Carta de Luis Fernando Verissimo
Que
me perdoem os ávidos telespectadores do Big Brother Brasil (BBB),
produzido e organizado pela nossa distinta Rede Globo, mas conseguimos
chegar ao fundo do poço. [...] Chega a ser difícil encontrar as palavras
adequadas para qualificar tamanho atentado à nossa modesta
inteligência.
[...] Pergunto-me, por exemplo, como um jornalista,
documentarista e escritor como Pedro Bial que, faça-se justiça, cobriu a
Queda do Muro de Berlim, se submete a ser apresentador de um programa
desse nível. Em um e-mail que recebi há pouco tempo, Bial escreve
maravilhosamente bem sobre a perda do humorista Bussunda referindo-se à
pena de se morrer tão cedo. Eu gostaria de perguntar se ele não pensa
que esse programa é a morte da cultura, de valores e princípios, da
moral, da ética e da dignidade.
Outro dia, durante o intervalo de
uma programação da Globo, um outro repórter acéfalo do BBB disse que,
para ganhar o prêmio de um milhão e meio de reais, um Big Brother tem um
caminho árduo pela frente, chamando-os de heróis. Caminho árduo?

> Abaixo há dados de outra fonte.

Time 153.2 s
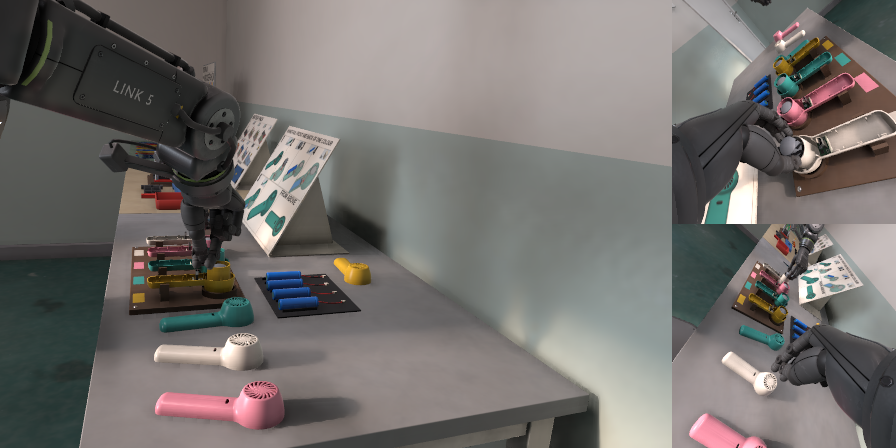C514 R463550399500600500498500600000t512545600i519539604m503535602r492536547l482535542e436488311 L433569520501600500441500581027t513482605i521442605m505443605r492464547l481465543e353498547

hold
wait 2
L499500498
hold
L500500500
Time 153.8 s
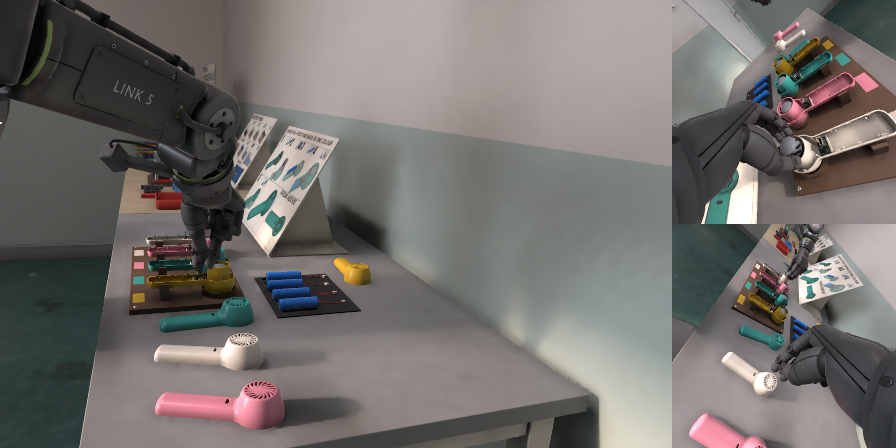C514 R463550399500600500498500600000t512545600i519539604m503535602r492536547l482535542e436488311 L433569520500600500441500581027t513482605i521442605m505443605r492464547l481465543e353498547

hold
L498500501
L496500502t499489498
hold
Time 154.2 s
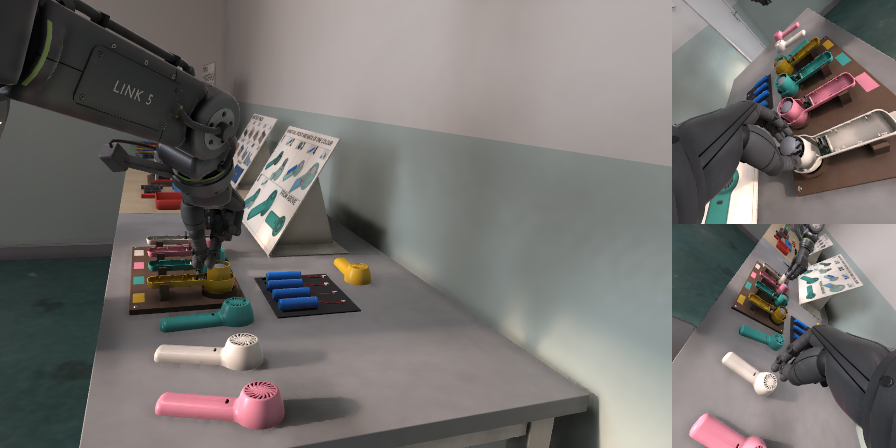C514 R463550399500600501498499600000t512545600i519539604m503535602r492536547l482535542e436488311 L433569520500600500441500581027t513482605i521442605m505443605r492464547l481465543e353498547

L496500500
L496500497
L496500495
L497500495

Heróis? São esses nossos exemplos de heróis?
Caminho árduo para mim é
aquele percorrido por milhões de brasileiros, profissionais da saúde,
professores da rede pública (aliás, todos os professores) , carteiros,
lixeiros e tantos outros trabalhadores incansáveis que, diariamente,
passam horas exercendo suas funções com dedicação, competência e amor e
quase sempre são mal remunerados.
Heróis são milhares de brasileiros
que sequer tem um prato de comida por dia e um colchão decente para
dormir, e conseguem sobreviver a isso todo santo dia.
Heróis são
crianças e adultos que lutam contra doenças complicadíssimas porque não
tiveram chance de ter uma vida mais saudável e digna.
Heróis são
inúmeras pessoas, entidades sociais e beneficentes, ONGs, voluntários,
igrejas e hospitais que se dedicam ao cuidado de carentes, doentes e
necessitados (vamos lembrar de nossa eterna heroína Zilda Arns).

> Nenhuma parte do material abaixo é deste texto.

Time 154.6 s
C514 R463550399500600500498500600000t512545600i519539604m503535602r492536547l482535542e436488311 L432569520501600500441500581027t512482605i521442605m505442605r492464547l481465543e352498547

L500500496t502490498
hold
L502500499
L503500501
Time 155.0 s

Heróis são aqueles que, apesar de ganharem um salário mínimo, pagam suas
contas, restando apenas dezesseis reais para alimentação, como mostrado
em outra reportagem apresentada meses atrás pela própria Rede Globo.
O Big Brother Brasil não é um programa cultural, nem educativo, não
acrescenta informações e conhecimentos intelectuais aos telespectadores,
nem aos participantes, e não há qualquer outro estímulo como, por
exemplo, o incentivo ao esporte, à música, à criatividade ou ao ensino
de conceitos como valor, ética, trabalho e moral. São apenas pessoas que
se prestam a comer, beber, tomar sol, fofocar, dormir e agir
estupidamente para que, ao final do programa, o “escolhido” receba um
milhão e meio de reais. E ai vem algum psicólogo de vanguarda e me diz
que o BBB ajuda a “entender o comportamento humano”. Ah, tenha dó!!!
Veja o que está por de tra$$$ do BBB: José Neumani da Rádio Jovem Pan,
fez um cálculo de que se vinte e nove milhões de pessoas ligarem a cada
paredão, com o custo da ligação a trinta centavos, a Rede Globo e a
Telefônica arrecadam oito milhões e setecentos mil reais. Eu vou
repetir: oito milhões e setecentos mil reais a cada paredão.
Já
imaginaram quanto poderia ser feito com essa quantia se fosse dedicada a
programas de inclusão social, moradia, alimentação, ensino e saúde de
muitos brasileiros? (Poderia ser feito mais de 520 casas populares; ou
comprar mais de 5.000 computadores). Essas palavras não são de revolta
ou protesto, mas de vergonha e indignação, por ver tamanha aberração ter
milhões de telespectadores.
Em vez de assistir ao BBB, que tal ler
um livro, um poema de Mário Quintana ou de Neruda ou qualquer outra
coisa…, ir ao cinema…, estudar… , ouvir boa música…, cuidar das flores e
jardins… , telefonar para um amigo… , visitar os avós… , pescar…,
brincar com as crianças… , namorar… ou simplesmente dormir. Assistir ao
BBB é ajudar a Globo a ganhar rios de dinheiro e destruir o que ainda
resta dos valores sobre os quais foi construído nossa sociedade.